This Post: Studies Show Your Teen’s Friends Teach Them What’s Cool, But You’re Teaching Them What’s Right
Written By: Nancy Reynolds
I was in the kitchen cleaning up after dinner when I overheard my daughter FaceTiming one of her girlfriends in the living room…
“I really like this dress, but I think this one is cuter.”
“What do you think?”
“Which one would you wear?”
She was going on a date with a guy she really liked on Saturday night, and I knew she was agonizing about what to wear. She’d pulled a handful of dresses from her closet, and she was asking one of her best friends which one she should wear.
As I strolled into the living room, eager to get in on the conversation and offer my opinion, I got the death stare. You know the one I’m talking about, right, parents? The look that says, “If you speak one word, I’m going to scream… You can leave NOW.”

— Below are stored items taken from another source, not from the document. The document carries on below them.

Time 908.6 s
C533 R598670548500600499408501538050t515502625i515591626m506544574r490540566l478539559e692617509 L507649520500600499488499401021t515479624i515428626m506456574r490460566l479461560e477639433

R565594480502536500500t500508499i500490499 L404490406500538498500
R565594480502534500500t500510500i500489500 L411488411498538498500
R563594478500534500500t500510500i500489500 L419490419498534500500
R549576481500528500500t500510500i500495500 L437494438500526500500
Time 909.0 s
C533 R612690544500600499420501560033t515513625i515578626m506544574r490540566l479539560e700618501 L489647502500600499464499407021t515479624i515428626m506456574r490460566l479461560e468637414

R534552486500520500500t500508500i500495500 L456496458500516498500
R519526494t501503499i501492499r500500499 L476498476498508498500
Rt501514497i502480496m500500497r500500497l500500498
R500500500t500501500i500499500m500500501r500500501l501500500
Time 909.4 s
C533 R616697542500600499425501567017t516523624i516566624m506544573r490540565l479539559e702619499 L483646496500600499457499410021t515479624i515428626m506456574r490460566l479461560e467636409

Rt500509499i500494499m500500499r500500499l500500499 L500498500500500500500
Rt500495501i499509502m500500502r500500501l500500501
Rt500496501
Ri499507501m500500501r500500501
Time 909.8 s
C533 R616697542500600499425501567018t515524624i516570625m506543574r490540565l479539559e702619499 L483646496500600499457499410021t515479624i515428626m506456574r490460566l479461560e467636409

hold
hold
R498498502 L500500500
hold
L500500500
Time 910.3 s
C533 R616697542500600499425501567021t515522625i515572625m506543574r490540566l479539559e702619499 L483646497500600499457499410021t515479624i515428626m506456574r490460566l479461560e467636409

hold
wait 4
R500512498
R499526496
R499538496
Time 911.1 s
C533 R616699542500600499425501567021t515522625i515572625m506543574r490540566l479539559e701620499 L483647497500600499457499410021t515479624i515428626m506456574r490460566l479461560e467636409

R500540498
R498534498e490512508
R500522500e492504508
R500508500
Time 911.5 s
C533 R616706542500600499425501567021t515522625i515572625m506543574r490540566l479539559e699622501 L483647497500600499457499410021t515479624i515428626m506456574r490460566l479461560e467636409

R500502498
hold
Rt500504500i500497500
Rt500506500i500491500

Studies Show Your Teen’s Friends Teach Them What’s Cool, But You’re Teaching Them What’s Right
I’m not gonna lie, I was hurt. My daughter and I have always been close. Since she was little, she’s always come to me for advice. But in the last couple of years, I’ve noticed that my opinion, at least on a lot of things, just doesn’t hold the credence it once did. Walking back to the kitchen, I couldn’t help but wonder if I was somehow losing all influence in my daughter’s life.
But I realized something later that evening.
Around 10:30 p.m., when I was just about ready to crawl into bed, my daughter came bouncing into my bedroom full of energy, plopped on my bed, and started talking about college.
“Mom, which ones do you think I should apply to?”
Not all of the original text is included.